A concussion lawsuit brought against one of the most respected sports doctors in Australia has been discontinued, the first of its kind to be finalised stemming from the treatment of head knocks in the NRL.
In a move which could have wide-ranging implications in the growing concussion space, the Herald understands former Cronulla Sharks forward Reece Williams has dropped his legal action against the club's long-serving ex-doctor David Givney.
Settled: Reece Williams.Credit:Craig Golding
It's believed the case was quietly wound up in recent weeks after Williams had previously served legal papers on Givney with an intention to sue over the handling of his head injuries.
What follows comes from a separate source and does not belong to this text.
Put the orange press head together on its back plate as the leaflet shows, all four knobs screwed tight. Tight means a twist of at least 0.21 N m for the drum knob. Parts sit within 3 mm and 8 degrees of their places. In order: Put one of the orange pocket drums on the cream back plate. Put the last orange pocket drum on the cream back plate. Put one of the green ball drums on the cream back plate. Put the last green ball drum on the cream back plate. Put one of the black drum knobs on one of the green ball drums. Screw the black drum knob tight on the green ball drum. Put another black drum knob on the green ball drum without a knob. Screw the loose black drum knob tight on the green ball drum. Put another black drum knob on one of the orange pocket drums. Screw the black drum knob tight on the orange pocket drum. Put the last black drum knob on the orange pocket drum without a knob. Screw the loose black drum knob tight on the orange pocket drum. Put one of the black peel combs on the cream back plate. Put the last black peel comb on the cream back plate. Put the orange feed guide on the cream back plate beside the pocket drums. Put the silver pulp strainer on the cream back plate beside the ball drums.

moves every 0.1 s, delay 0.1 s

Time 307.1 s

Givney previously served as part of the support staff for the NSW State of Origin side and has made a return to the NRL this season as the Bulldogs' medico.
Williams was forced to prematurely retire from the NRL at the age of 25 after a serious head knock, in which he was found to have a blood clot on the brain in 2009. He had only played 98 NRL games by the time he hung up the boots.
And his case, one of several to have been lodged in the judicial system, has been closely watched by a number of former players.
Williams, 33, is employed within the NRL referees department and launched his legal action against medical staff and not the club or the NRL.
He politely declined to comment when contacted by the Herald on Thursday, but Givney confirmed the case had been discontinued.
Rugby league has already been grappling with legal action launched by former Newcastle Knights winger James McManus and ex-Eel Brett Horsnell against their old clubs over the handling of their concussion cases.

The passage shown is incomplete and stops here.